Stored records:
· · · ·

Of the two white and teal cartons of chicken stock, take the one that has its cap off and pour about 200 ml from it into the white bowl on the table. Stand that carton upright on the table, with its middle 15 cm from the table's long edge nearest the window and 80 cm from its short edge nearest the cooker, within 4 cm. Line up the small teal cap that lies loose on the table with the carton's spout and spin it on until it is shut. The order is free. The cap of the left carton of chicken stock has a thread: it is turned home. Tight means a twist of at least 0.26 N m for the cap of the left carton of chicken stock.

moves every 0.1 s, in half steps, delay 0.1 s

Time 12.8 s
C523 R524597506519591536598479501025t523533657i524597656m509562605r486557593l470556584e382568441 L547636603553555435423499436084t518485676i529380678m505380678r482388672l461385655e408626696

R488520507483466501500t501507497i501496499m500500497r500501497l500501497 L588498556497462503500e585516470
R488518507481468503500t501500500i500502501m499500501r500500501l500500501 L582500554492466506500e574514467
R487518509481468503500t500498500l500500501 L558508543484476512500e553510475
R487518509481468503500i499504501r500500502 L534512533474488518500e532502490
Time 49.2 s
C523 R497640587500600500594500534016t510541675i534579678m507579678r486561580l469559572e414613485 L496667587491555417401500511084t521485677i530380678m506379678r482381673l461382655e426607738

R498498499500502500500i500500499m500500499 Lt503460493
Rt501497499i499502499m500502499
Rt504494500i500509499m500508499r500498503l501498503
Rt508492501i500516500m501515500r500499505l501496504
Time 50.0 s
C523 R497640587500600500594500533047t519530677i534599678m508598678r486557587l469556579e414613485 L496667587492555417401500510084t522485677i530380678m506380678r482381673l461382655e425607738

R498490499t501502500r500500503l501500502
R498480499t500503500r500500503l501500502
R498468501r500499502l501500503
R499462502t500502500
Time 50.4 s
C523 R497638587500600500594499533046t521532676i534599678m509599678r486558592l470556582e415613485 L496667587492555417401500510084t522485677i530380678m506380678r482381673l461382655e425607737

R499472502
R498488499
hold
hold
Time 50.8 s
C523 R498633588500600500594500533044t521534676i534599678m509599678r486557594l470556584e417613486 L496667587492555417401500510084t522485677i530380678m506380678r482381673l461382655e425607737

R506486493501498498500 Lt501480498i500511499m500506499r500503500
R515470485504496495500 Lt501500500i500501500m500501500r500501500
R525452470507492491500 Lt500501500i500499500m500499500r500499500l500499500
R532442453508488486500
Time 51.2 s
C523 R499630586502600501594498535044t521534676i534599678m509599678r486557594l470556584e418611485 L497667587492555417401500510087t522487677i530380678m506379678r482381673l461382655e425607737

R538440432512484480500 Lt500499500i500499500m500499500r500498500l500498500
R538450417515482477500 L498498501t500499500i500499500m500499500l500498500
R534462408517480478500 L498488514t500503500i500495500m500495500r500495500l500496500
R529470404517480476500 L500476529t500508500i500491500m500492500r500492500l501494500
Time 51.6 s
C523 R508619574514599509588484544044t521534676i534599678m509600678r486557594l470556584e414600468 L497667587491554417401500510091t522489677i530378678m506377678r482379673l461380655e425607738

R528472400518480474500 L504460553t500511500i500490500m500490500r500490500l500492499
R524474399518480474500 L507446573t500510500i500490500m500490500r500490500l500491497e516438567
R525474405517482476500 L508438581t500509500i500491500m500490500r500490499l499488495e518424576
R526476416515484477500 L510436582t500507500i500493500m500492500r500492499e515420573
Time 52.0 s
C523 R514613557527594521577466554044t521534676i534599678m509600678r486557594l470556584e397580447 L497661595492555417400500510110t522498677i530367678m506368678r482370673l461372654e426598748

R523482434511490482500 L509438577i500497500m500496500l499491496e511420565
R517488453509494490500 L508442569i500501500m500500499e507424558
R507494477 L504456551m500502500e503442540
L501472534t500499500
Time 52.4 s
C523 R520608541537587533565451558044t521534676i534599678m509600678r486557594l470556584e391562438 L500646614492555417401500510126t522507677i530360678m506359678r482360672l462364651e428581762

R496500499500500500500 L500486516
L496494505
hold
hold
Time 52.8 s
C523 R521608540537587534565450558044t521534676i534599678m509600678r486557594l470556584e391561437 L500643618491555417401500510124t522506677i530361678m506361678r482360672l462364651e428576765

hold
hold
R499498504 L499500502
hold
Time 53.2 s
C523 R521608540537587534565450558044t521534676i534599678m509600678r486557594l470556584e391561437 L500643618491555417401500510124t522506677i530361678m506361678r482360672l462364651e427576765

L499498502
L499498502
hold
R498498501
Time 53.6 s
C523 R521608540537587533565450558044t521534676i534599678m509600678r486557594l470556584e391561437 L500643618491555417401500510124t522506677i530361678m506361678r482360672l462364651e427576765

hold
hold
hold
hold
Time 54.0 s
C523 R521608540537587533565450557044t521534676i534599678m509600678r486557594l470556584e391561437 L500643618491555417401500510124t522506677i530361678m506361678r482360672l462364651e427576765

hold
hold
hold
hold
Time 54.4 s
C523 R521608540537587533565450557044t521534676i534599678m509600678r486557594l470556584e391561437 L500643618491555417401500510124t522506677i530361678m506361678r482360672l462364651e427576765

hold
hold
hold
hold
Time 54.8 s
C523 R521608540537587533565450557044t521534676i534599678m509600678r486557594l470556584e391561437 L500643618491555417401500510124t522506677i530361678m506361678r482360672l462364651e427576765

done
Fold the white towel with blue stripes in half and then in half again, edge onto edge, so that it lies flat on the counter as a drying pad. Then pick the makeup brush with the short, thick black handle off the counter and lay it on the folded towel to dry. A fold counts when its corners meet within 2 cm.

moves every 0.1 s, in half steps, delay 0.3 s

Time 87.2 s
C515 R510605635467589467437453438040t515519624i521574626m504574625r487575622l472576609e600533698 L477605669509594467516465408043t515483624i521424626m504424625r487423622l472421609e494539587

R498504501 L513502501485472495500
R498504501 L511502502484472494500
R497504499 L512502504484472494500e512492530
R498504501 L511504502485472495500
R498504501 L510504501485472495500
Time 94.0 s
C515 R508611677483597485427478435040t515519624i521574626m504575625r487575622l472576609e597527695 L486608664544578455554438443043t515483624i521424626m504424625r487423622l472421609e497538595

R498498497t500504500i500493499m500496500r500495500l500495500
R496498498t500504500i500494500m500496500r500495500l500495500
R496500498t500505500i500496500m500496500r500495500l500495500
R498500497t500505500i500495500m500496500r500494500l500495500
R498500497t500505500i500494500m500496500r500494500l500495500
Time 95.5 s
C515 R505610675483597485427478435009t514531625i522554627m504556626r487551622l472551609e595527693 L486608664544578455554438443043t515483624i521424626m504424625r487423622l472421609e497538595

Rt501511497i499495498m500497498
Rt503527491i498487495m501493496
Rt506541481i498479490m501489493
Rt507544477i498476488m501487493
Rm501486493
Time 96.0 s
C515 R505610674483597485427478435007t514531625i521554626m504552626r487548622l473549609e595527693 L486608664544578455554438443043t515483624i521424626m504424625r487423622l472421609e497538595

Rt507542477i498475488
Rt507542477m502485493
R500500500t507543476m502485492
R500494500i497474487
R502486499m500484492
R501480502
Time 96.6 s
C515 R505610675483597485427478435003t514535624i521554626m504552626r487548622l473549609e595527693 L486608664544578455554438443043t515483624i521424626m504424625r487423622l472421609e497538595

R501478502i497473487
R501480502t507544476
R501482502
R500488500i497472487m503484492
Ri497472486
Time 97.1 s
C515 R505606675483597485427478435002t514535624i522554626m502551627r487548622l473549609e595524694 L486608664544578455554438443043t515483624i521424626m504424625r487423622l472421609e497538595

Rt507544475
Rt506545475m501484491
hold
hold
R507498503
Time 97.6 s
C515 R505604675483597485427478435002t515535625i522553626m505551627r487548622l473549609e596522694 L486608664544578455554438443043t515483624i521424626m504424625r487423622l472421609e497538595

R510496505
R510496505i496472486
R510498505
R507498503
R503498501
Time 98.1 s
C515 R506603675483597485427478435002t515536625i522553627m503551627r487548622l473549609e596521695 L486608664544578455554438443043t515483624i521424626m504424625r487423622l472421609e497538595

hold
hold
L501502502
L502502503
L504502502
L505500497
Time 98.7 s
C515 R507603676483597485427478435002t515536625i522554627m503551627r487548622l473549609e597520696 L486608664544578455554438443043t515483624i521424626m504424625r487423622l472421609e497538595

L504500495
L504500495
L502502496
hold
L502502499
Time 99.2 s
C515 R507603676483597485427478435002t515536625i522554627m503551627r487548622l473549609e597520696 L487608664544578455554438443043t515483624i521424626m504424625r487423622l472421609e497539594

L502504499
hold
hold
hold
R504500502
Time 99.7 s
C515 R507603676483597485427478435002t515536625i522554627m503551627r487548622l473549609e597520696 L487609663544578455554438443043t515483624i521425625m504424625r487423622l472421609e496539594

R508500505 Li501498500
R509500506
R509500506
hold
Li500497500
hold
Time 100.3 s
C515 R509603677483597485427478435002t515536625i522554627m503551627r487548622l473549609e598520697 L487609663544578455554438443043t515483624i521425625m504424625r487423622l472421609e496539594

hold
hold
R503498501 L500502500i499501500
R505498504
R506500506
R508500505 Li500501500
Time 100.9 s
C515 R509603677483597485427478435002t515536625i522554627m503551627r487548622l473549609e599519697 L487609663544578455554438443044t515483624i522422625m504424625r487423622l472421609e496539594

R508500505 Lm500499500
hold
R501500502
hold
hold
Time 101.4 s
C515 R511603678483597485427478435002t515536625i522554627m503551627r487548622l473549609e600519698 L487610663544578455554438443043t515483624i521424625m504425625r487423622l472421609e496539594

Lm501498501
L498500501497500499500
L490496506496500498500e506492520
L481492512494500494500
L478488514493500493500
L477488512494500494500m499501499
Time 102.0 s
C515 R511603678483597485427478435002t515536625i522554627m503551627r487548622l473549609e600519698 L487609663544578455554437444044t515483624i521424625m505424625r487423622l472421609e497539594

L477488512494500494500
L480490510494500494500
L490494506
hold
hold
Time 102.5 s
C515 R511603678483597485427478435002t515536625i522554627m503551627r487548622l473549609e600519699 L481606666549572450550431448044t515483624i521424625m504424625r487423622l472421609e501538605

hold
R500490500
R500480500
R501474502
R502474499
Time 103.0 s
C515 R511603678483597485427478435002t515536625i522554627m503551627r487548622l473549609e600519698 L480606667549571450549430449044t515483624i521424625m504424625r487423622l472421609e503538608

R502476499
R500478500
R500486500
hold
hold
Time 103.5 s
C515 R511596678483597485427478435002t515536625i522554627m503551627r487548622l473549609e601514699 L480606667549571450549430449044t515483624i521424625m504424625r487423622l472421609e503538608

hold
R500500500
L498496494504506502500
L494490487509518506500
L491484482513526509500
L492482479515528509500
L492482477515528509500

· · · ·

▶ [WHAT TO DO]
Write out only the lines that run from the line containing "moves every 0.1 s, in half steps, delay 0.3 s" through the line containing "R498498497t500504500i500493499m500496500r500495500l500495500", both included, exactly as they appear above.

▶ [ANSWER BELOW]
moves every 0.1 s, in half steps, delay 0.3 s

Time 87.2 s
C515 R510605635467589467437453438040t515519624i521574626m504574625r487575622l472576609e600533698 L477605669509594467516465408043t515483624i521424626m504424625r487423622l472421609e494539587

R498504501 L513502501485472495500
R498504501 L511502502484472494500
R497504499 L512502504484472494500e512492530
R498504501 L511504502485472495500
R498504501 L510504501485472495500
Time 94.0 s
C515 R508611677483597485427478435040t515519624i521574626m504575625r487575622l472576609e597527695 L486608664544578455554438443043t515483624i521424626m504424625r487423622l472421609e497538595

R498498497t500504500i500493499m500496500r500495500l500495500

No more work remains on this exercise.